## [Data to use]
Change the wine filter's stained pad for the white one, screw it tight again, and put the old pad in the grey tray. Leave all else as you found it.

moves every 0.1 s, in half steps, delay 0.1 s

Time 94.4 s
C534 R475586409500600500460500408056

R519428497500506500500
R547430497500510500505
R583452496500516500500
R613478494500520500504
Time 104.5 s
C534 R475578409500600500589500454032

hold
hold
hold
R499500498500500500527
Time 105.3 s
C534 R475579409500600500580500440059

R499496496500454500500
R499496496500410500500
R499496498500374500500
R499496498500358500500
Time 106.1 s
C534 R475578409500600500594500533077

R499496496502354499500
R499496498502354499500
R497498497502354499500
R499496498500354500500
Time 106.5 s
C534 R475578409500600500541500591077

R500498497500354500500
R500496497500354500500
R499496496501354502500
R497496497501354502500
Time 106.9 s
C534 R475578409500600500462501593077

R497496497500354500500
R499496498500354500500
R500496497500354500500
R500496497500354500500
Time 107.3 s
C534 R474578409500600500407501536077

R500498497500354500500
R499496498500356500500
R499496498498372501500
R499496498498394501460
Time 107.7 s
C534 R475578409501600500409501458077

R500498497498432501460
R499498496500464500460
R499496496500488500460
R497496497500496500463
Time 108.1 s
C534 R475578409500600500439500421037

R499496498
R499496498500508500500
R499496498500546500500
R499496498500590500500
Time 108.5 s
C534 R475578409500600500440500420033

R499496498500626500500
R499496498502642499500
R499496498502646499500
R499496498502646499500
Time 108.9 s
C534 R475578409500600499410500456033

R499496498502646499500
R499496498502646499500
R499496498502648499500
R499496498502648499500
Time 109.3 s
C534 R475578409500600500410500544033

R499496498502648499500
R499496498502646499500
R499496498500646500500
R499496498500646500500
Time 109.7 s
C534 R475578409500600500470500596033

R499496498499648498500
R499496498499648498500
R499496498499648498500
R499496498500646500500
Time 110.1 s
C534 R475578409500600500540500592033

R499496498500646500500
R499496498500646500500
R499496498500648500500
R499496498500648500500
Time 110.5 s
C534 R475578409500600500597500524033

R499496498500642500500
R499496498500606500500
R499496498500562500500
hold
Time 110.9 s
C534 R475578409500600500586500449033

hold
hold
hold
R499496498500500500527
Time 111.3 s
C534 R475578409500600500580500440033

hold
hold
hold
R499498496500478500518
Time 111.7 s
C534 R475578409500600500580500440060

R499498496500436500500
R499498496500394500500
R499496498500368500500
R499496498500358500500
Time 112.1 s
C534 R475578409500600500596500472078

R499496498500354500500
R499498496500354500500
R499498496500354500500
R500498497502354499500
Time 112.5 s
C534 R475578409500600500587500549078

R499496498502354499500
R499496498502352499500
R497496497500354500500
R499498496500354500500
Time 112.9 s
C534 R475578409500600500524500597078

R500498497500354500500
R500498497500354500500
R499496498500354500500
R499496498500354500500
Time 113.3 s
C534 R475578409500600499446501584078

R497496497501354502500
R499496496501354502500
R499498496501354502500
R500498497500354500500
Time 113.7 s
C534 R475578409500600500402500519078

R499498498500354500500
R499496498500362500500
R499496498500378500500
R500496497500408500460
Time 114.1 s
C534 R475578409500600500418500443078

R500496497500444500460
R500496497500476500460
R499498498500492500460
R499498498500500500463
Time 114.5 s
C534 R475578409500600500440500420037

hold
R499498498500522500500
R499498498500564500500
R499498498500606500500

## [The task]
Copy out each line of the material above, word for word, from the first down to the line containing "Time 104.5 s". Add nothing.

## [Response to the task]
Change the wine filter's stained pad for the white one, screw it tight again, and put the old pad in the grey tray. Leave all else as you found it.

moves every 0.1 s, in half steps, delay 0.1 s

Time 94.4 s
C534 R475586409500600500460500408056

R519428497500506500500
R547430497500510500505
R583452496500516500500
R613478494500520500504
Time 104.5 s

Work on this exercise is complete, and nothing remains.